Using state of the art methodology, we have tackled the key questions posed in the original application. We set out to identify genes that would control whether fetal cells mature and become adult cells, and genes that safeguard that adult cells in the intestinal epithelium revert back to a fetal state. During this process we characterized the epithelium following severe injury and observed that during tissue regeneration epithelial cells transition from an adult state into a state expressing markers normally associated with the fetal intestine. Our analyses revealed that changes in the environment was responsible for the observed ‘de-maturation’ of adult homeostatic intestinal epithelial stem cells into this a more primitive state. Moreover, this was directed via the transcriptional regulators YAP and TAZ. Moreover, dematuration could be promoted using non-genetic approaches simply utilizing clinical grade extracellular matrix molecules most abundantly detected during tissue regeneration. This was published in a highly-cited paper in Cell Stem Cell in 2018 (PMID: 29249464). The identification of YAP as a reprogramming factor during natural tissue remodelling has strong clinical implications. Firstly, it now provides a tool for modulating cellular identity an aspect that could potentially be exploited to enhance endogenous tissue repair, and secondly, epithelial cells can be grown in this state utilizing clinically compliant materials thereby bypassing the requirements for using animal derived Matrigel and enabling the development of future cellular therapies.
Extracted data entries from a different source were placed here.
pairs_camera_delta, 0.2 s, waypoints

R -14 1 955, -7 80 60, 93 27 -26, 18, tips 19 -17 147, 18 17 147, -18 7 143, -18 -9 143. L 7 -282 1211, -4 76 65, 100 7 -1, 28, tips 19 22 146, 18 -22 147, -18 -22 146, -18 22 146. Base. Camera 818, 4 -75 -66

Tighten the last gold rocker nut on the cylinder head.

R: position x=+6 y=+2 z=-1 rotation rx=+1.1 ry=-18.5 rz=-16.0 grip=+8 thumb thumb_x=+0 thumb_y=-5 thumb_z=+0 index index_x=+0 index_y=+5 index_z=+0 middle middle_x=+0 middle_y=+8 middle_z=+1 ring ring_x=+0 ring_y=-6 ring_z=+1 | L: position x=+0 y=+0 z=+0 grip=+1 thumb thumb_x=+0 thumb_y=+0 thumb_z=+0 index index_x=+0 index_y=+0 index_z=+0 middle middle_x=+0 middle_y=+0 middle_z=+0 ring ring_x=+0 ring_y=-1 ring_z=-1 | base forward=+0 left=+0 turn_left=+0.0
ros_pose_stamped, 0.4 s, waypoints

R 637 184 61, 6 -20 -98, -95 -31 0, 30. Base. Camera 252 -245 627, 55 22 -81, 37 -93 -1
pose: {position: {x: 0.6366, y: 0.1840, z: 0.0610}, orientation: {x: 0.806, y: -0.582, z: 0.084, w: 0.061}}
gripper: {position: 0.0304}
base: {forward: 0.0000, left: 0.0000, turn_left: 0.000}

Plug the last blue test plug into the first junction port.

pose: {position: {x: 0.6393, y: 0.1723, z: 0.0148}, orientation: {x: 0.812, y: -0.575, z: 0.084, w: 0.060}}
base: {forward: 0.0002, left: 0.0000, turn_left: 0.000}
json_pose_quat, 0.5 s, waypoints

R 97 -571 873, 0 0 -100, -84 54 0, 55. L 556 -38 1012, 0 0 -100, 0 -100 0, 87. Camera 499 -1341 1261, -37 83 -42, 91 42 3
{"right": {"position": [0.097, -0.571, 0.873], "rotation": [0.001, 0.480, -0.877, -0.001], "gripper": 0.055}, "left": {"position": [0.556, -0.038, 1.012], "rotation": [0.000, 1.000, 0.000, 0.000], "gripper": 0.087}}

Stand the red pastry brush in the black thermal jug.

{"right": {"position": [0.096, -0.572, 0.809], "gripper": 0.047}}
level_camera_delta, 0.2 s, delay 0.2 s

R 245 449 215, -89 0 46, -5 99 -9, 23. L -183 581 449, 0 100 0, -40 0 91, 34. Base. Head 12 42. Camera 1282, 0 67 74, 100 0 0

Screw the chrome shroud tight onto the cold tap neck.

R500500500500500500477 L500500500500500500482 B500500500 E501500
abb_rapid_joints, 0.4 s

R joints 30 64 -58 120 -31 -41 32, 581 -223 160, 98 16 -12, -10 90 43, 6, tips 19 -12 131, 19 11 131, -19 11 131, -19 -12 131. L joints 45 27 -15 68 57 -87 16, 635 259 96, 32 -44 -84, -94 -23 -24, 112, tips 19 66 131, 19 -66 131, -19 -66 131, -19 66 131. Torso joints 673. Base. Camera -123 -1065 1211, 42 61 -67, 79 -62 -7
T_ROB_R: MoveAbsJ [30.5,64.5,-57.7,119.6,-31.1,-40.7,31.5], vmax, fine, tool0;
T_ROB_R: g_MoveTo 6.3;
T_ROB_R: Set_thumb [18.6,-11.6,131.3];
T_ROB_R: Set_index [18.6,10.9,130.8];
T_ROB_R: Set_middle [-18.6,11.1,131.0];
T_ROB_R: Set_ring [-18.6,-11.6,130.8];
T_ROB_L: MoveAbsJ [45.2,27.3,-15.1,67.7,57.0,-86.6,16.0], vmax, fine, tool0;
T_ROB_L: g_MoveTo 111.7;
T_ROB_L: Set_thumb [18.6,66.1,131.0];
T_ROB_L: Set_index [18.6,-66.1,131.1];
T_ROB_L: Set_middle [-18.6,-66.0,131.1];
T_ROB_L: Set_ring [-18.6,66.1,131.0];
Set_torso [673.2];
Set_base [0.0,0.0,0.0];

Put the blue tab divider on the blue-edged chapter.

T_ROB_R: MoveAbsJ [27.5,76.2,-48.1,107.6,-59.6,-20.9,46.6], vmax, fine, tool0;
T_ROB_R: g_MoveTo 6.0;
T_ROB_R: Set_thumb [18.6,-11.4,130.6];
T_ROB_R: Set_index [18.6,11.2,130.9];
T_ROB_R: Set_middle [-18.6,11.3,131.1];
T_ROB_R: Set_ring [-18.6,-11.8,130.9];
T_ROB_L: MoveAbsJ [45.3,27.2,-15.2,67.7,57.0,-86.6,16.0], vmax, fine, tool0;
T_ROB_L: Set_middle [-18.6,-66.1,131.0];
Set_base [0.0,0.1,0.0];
Building upon these seminal findings we demonstrated that the same signaling pathways operate during fetal development (PMID: 35132078) and correlated with the presence of highly potent fetal cell populations that similar to cells responsible for rebuilding the tissues following damage were responsible for growing the tissue during development (PMID: 31092921). The presence of highly potent fetal progenitors was not unique to the intestinal epithelium as quantitative analysis of cells in both the intestine and epidermis revealed their existence, thereby demonstrating that this is most likely a phenomenon shared across tissues (PMID: 31092921 and 31358966). Interestingly, the identified pathways activated via the environment were also exploited during early cancer development, where cells utilized these signaling systems to bypass natural signals that would otherwise induce terminal differentiation (PMID: 36037993).

As a key tool for assessing cell fate and cellular potential we have over the period of the action supported by the European Research Council and aligned with the objectives of the research program optimized protocols for performing transplantation experiments using various animal models. This has been essential for drawing key conclusions related to the utility of new culture conditions (PMID: 29249464), general cellular potential (PMID: 31092921) and in diseases such as tumor development (PMID: 36037993). It is however important to ascertain that such a key methodology was highly reproducible across different research groups. We have therefore published a detailed protocol describing the key parameters for successful transplantation to the colonic epithelium (PMID: 35110738). This is essential for the downstream exploitation of the technology in addressing fundamental research questions, and also to pursue our plan to utilize the basic principles around the methodology to establish cellular therapies for patients with ulcerative colitis.

The research program supported by the European Research Council has enabled us to address key questions in the field that had been left unanswered. This has been instrumental for providing new insight into the basic principles that governs regulatory mechanisms controlling cell fate decisions. Here quantitative state-of-the-art experimental strategies have been essential to move the field forward based on knowledge and not based on assumptions. We hope and believe that the principles we have discovered will enable us to move towards new therapies for patients with ulcerative conditions initially in the bowel, but potentially also to other parts of the body.